As fêmeas grávidas foram forçadas a defender o território por conta própria, e seus agressão derramado sobre sua própria descendência. Os ratos paravam de segui-los, podiam abandoná-los ou matá-los.
Mesmo que o camundongo sobrevivesse, era incapaz de se apegar à mãe ou a outros membros da comunidade e, ao mesmo tempo, era forçado a estar constantemente entre eles.
Sob tais condições, os animais cresceram autistas e infantil, capaz apenas das ações mais simples - comer, dormir e se arrumar. Tais comportamentos difíceis para ratos como formação de pares, cuidado maternal, proteção do território e a criação de uma hierarquia dentro do grupo não estavam disponíveis para eles.
Além disso, quando Calhoun tirou esses roedores infantis e os juntou aos normais - aqueles que não cresceram no "Universo 25" e estavam prontos para acasalar, os nativos do paraíso dos ratos não podiam com eles interagir.
O cientista chamou esse estado de "morte do espírito" ou a primeira morte, que inevitavelmente levará à morte da espécie.
É verdade que acontecerá com as pessoas o mesmo que com os ratos no "Universo 25"
O experimento "Universo 25" veio a calhar: nas décadas de 60 e 70 nos Estados Unidos, as pessoas estavam preocupadas com o problema do crescimento população e temia que isso pudesse levar ao aumento da violência urbana e se tornar uma fonte de sofrimento.
Problemas que afetam os roedores pareceu surpreendentemente semelhante ao que preocupava as pessoas: hipersexualidade, vários desvios de comportamento sexual, violência, isolamento social, abandono de crianças.
Além disso, camundongos e ratos participaram dos experimentos, e essas espécies vivem lado a lado com as pessoas nas cidades, não são totalmente selvagens, mas também não são domesticadas.
Sim, e o próprio Calhoun não tinha vergonha de usar expressões como “delinquentes juvenis” para seus ratos, "marginais sociais" ou "bonitos" - termos que sugerem semelhanças com certos grupos de pessoas. O cientista também alertou que superpopulação pode ser prejudicial para o futuro da humanidade.

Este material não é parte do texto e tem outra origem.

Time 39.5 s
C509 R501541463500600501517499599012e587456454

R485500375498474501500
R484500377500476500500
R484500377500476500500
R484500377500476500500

Dada a situação da época, as notícias do "Universo 25" foram rapidamente captadas pelos jornalistas e os resultados do experimento foram disponibilizados ao público em geral. Logo surgiram livros e filmes dedicados a esse tema, e o conceito de "fossa comportamental" foi aplicado com força e principalmente aos problemas da sociedade moderna.

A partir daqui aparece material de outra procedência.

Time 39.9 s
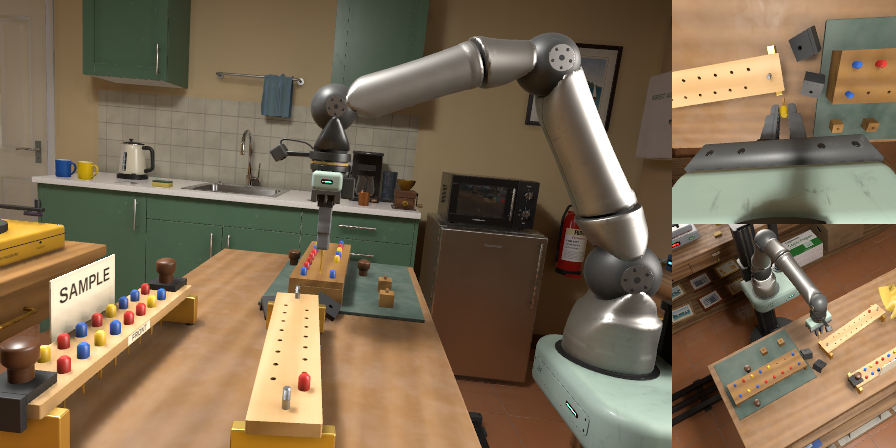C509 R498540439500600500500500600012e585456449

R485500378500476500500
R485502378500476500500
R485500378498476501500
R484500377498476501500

Ao mesmo tempo, comparar camundongos e humanos não é uma boa ideia.
Sim, estar constantemente no meio da multidão é cansativo e uma fonte adicional de estresse, mas, ao contrário dos roedores, os humanos têm uma cultura, organização social complexa e inovações tecnológicas que ajuda lidar com as consequências indesejáveis da superpopulação.
Além disso, as pessoas podem reorganizar o espaço de forma a reduzir o estresse da aglomeração. Assim como o próprio Calhoun. Por exemplo, ele notou que se os animais tivessem mais cômodos para se aposentar, os níveis de estresse cairiam mesmo em altas densidades populacionais.

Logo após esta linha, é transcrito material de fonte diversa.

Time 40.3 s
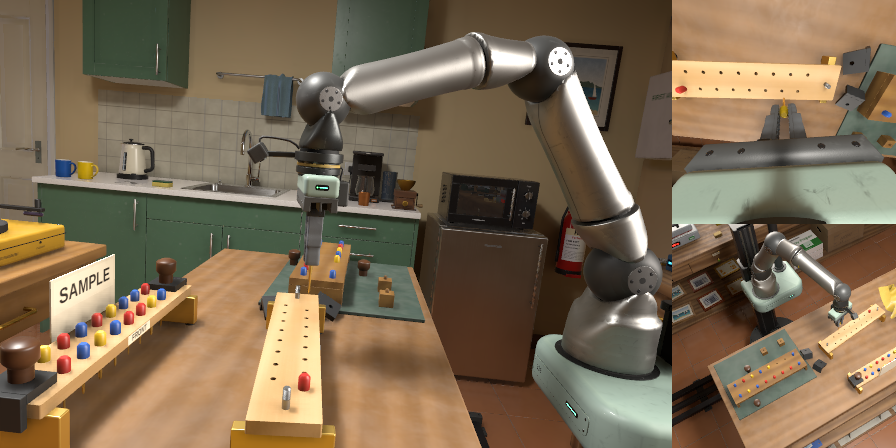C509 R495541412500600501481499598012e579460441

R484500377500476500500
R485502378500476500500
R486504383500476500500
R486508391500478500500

Calhoun queria aplicar seu conhecimento para que lugares lotados como prisões, hospitais e residências estudantis fossem projetados corretamente e proporcionassem menos estresse. No entanto, não conseguiu concluir a obra e implementar projetos de reorganização do espaço.
pessoas com entusiasmo aceitaram más notícias sobre a "fossa comportamental", mas quando o cientista tentou sugerir uma saída, ninguém se interessou.
A reputação do profeta do apocalipse urbano foi uma piada cruel para Calhoun. Ninguém iria resolver o problema e logo se esqueceram dele.
50 anos se passaram desde o experimento. A população mundial continua a aumentar e o "Universo 25" continua sendo uma profecia maligna que aparentemente nunca se tornará realidade.